Calculate for inflation

The primary purpose of life insurance is to provide a safety net for anyone who relies on you financially. For example, if your salary covers the mortgage, utility bills and school fees, a life insurance policy can cover those expenses if you die. Calculating how much life insurance you need may include multiplying your salary by a certain number of years, adding up your debts and considering all the daily expenses you currently cover.
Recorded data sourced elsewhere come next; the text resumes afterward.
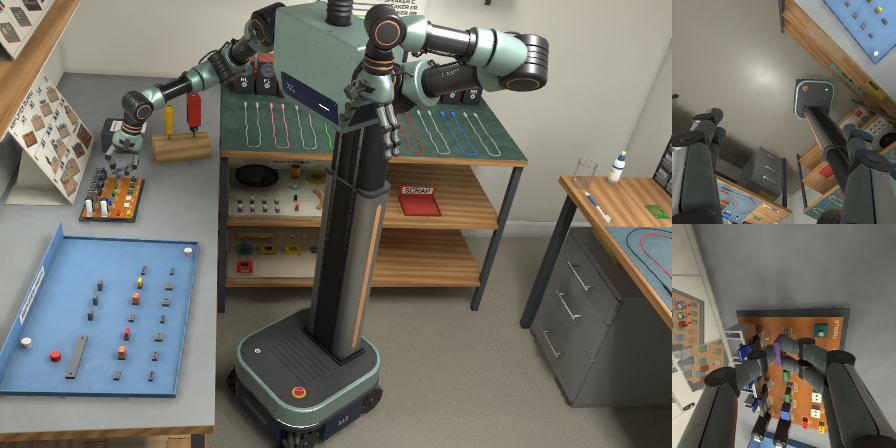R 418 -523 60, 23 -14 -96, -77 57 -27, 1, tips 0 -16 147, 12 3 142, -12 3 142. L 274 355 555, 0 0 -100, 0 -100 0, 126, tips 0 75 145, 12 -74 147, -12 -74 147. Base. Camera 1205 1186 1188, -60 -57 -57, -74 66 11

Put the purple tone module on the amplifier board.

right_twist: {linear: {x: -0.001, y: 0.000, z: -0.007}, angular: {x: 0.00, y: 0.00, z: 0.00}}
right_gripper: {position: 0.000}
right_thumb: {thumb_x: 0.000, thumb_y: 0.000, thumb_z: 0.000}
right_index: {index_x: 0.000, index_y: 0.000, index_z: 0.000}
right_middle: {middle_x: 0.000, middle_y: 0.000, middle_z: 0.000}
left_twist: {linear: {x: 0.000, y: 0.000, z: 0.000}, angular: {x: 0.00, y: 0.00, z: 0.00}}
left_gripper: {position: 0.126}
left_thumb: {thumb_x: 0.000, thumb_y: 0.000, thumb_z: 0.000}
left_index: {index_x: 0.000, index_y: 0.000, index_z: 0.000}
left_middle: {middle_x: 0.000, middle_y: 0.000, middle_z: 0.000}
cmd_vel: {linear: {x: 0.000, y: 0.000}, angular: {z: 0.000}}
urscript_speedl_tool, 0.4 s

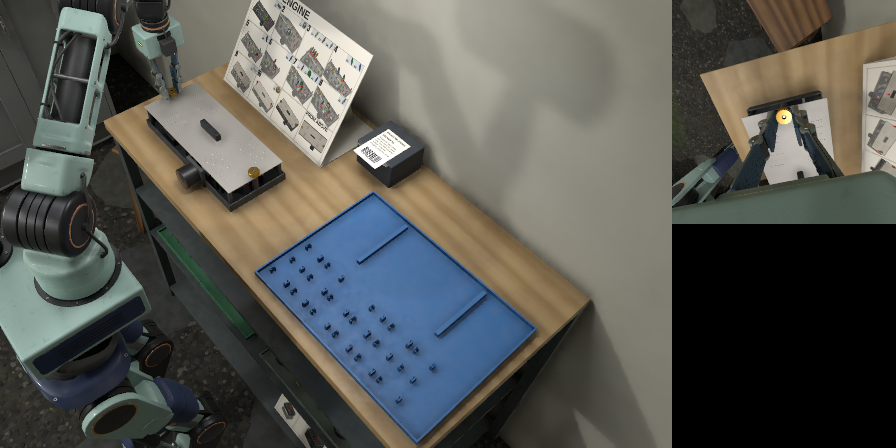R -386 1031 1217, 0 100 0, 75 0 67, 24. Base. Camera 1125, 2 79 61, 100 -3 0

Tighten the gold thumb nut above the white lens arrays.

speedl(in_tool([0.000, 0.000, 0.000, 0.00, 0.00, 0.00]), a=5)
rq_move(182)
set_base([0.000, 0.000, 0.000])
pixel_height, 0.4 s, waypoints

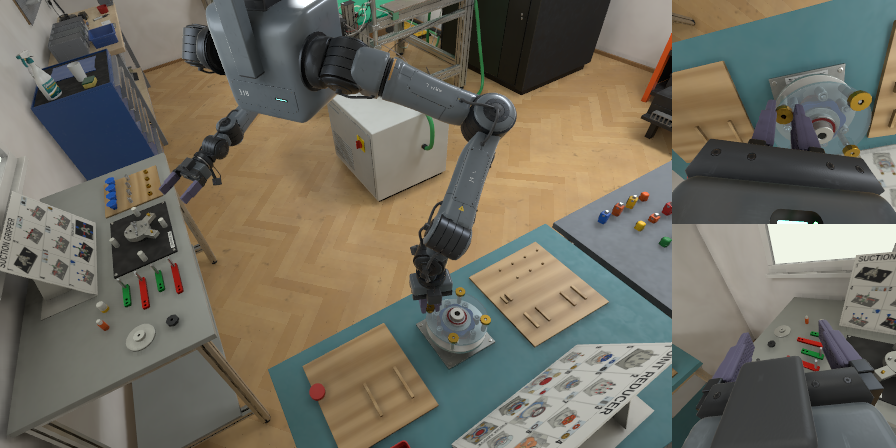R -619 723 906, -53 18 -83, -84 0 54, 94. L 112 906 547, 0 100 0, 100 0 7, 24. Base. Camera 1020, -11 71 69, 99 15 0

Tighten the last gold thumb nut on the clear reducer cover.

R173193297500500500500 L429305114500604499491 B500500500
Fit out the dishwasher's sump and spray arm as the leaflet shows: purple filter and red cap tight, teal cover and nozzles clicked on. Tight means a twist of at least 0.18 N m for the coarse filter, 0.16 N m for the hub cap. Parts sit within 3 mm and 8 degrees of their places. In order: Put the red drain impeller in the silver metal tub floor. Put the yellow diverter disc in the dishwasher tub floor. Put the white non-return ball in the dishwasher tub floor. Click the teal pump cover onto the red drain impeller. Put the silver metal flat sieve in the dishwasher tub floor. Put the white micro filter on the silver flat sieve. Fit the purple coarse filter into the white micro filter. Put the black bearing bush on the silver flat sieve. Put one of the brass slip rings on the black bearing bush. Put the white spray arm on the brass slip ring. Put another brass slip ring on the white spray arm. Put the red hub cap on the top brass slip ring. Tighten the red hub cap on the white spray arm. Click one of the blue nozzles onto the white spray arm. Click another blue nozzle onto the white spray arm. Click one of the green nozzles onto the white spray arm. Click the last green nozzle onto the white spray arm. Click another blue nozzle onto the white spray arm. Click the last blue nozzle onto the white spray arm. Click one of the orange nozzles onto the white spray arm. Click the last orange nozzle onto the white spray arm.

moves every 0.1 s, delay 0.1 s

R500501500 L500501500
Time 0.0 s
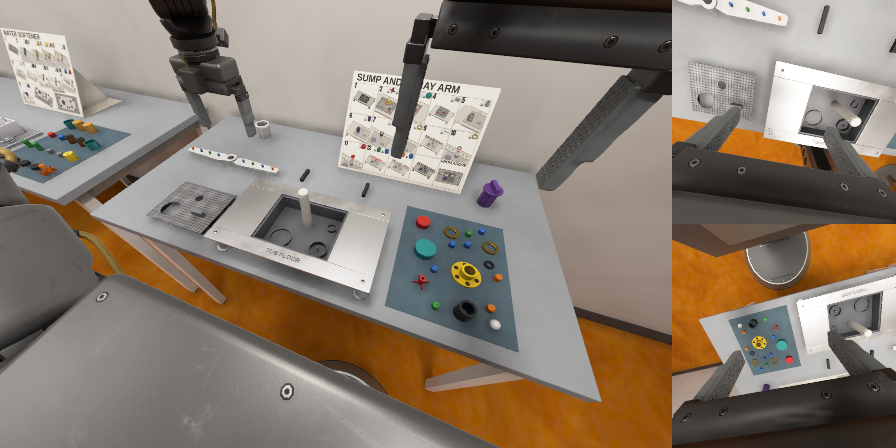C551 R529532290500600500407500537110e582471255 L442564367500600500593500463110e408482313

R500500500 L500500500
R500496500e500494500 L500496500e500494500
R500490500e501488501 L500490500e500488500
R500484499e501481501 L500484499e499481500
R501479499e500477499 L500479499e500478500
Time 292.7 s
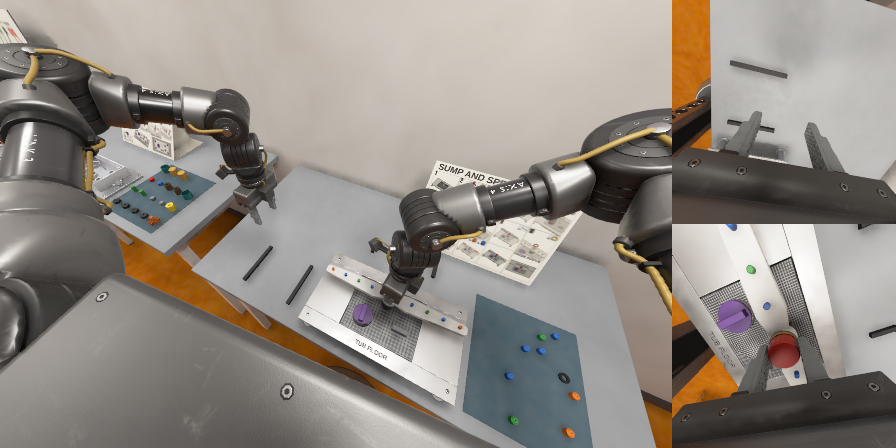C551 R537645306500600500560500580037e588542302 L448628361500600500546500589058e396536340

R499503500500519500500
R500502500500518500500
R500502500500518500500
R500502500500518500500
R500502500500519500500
While these calculations are necessary, they don’t account for inflation. When you buy coverage through an agent or broker, they may factor in inflation for you. But if you purchase coverage online, you may have to factor this in yourself.

A simple way to do this is to use historical averages. For example, the average annual inflation rate for the 20 years prior to the pandemic (2000 to 2019) was roughly 2%, according to data collected by the Federal Reserve Bank of Minneapolis.

But inflation does not always climb at a steady rate. For example, the consumer price index, which tracks the average cost of goods and services, soared 6% over the past year. So if you factored in a rate of 2% when calculating your coverage, the current rate would feel like a huge gap, says Tanya Frias, chief financial planning officer at Freeman Capital, a financial planning firm.

One way to combat this is to use an inflation rate that is realistic to your needs, Frias says. Your policy type, policy length and financial obligations can help you build a custom plan. For example, planning for 6% annual inflation may not be realistic for a policy that you expect to last 30 years, but it may be practical for short-term coverage that could pay out in the next few years.

Think about the types of expenses you want the policy to cover. Some costs, like fixed mortgage payments, aren’t as heavily affected by inflation, while others, like groceries and utilities, can change significantly over time. Speak with an agent or fee-only life insurance advisor to find the right rate for your situation.

Consider a cost-of-living rider

“There are riders available to help insure against external factors like inflation,” says Lauren Wybar, a senior wealth advisor with Vanguard Personal Advisor Services. Specifically, a cost-of-living rider increases the death benefit in step with the consumer price index, a marker for inflation. As a result, your premiums will increase alongside any increases made to the coverage amount. However, not all companies offer inflation riders and the cost may differ among insurers.